Yesterday my kids yelled "Stop sign Mommy!" as I casually slid through an intersection in our neighborhood. I mean, really, who stops all the way at the stop signs in neighborhoods?
I never have before, but this mom will be now. At that moment I cringed at the thought of my future teenage boys getting pulled over for not stopping at a stop sign, then explaining to the cop that they learned the skill from me. They're already so observant, the little stinkers.
"Do as I say and not as I do." Of course that doesn't work one bit. A vice we'd like to have is all the more excusable when we've seen our parents possess the same vice. I can't expect it to be any different for my kids.
So now that I've decided I'm going to come to a complete stop at stop signs, I've realiezed there are actually several vices I've learned to hide since having kids.

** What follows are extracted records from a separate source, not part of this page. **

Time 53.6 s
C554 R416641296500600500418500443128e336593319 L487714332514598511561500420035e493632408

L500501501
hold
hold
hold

The biggest one is eating sweets. At first I thought I could sneak a treat every now and then when they were awake, but kids can hear candy wrappers from a mile away. I don't know how they do it! If my kids got a candy, chocolate, ice cream, etc. as often as I'd like one they'd be eating sweets all day long. I LOVE desserts and I do wish I could eat them all day long. But alas, I have to sneak them when the kids are asleep.

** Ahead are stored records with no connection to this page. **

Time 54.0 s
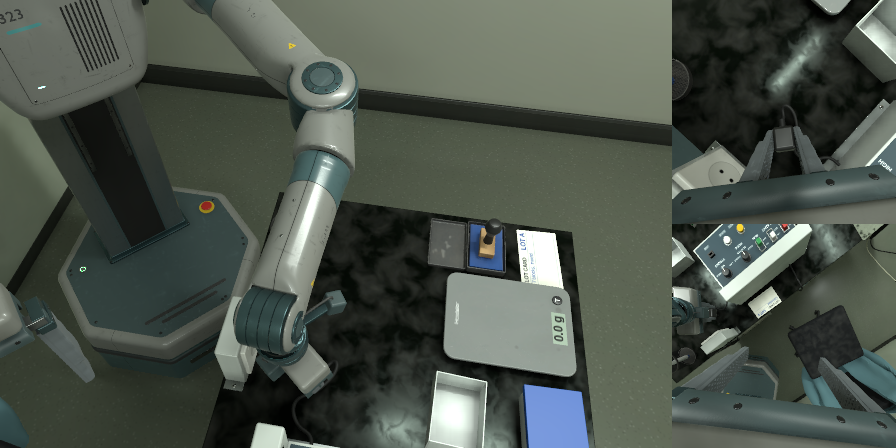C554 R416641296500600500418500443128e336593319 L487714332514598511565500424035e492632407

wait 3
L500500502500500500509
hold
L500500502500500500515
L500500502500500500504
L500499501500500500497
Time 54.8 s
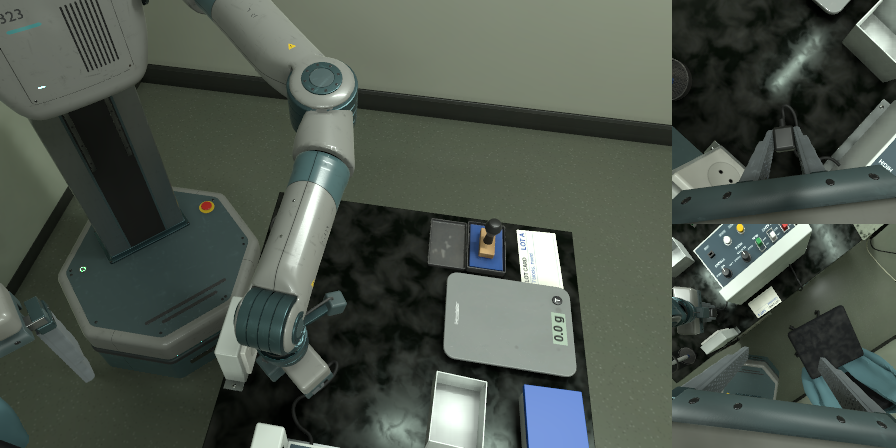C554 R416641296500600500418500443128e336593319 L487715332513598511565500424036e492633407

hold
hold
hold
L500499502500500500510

Another one is cussing. Now, I don't walk around like a sailor, but a good cuss word can bring healing to my bones on a rough day. Problem is, it's usually the kids leading me to this desire and I can't cuss around them. The last thing I need is my 2 year old picking up on some h-e-doublehockeysticks and thinking it's funny (even though it is; but it really isn't). So I've learned to hide my cussing too.
Is hiding our vices a bad thing? I don't think so. At least not when our kids are little. Admitting our vices to our children when they're old enough to discuss them with us - that's a good thing. It's good for our kids to know we're human. Until then, I'll act like I enjoy stopping at stop signs.